The GRC Product Compliance Lead should ensure the appropriate security governance within the Imperva Compliance Program scope; assess risks and required controls, and test adherence to Imperva policies, standards, and procedures. This position will collaborate with other members of the Security &Trust and other operational teams to evaluate information security controls and implement/improve appropriate controls/processes and monitoring the compliance status.
The position must possess initiative and drive and have broad relevant technical knowledge for a cloud-based environment.
- Review, analyze and monitor security risks and vulnerabilities against policies, standards, and frameworks such as ISO, SOC2, PCI, NIST etc.
- Provides coordination during internal/external audit and incident events to ensure compliance with process and timely resolution
- Serve as the subject matter expert who will actively guide engineering and product teams on all security and compliance related risks and issues related to technical components within Imperva products and services
- Work with supported business areas to develop metrics and report to demonstrate remediation and compliance status.
- Work effectively with remote offshore team on assessments and compliance monitoring activities.
- Work with appropriate stakeholders to prepare and present relevant information on compliance and risk status.
- Provide security compliance requirements into cloud solutions design and architecture to ensure it is incorporated early in the process
- Information Security certifications such as the Certified Information Systems Security Professional (CISSP), Certified Information Systems Auditor (CISA), or Certified Information Security Manager (CISM) is required or must be obtained within 2 years of acceptance of position.
- 6+ years’ of experience in a combination of compliance, risk management, information security jobs
- Experience with PCI, SOC2, ISO27001 process and regulations
- Experience and good understanding of Governance, Risk and Compliance processes
- Experience managing information security policies and procedures
- Experience of IT audit and risk management / assessment process
- Excellent oral and written communication skills (must: English, good-to-have: Hebrew)

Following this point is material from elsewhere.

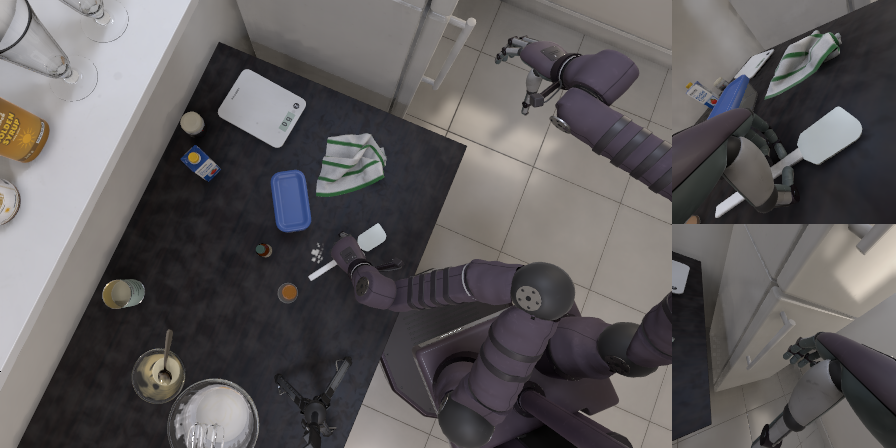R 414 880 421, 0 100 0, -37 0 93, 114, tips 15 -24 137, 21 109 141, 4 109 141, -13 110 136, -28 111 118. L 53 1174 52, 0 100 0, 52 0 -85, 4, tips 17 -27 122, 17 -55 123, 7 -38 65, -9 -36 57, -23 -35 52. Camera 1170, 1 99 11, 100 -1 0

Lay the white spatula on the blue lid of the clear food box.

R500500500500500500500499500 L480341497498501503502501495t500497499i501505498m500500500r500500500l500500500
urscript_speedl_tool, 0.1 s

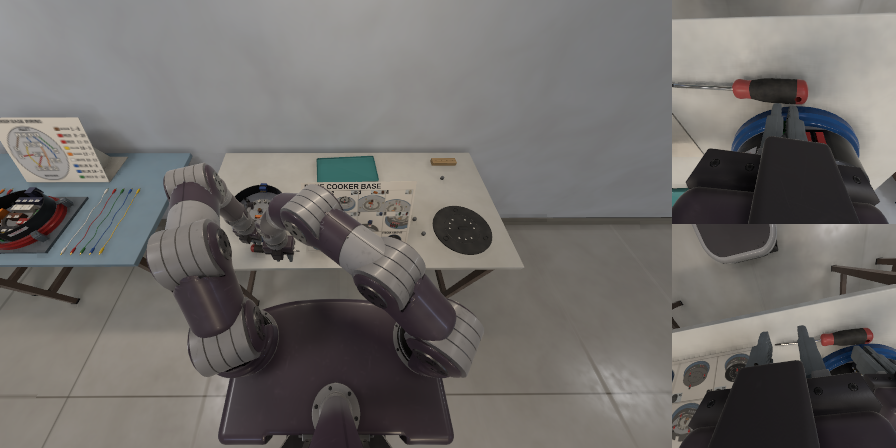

- Strong interpersonal and organizational skills
- Must be a team player, be organized and have the ability to handle multiple projects
- Ability to work independently with minimal supervision or function in a team environment sharing responsibility, roles, and accountability
- Working knowledge of GRC tools such as AuditBoard and OneTrust a plus
Imperva is an equal opportunity employer. All qualified applicants will receive consideration for employment without regard to race, color, religion, sex, national origin, ancestry, pregnancy, age, sexual orientation, gender identity, marital status, protected veteran status, medical condition or disability, or any other characteristic protected by law.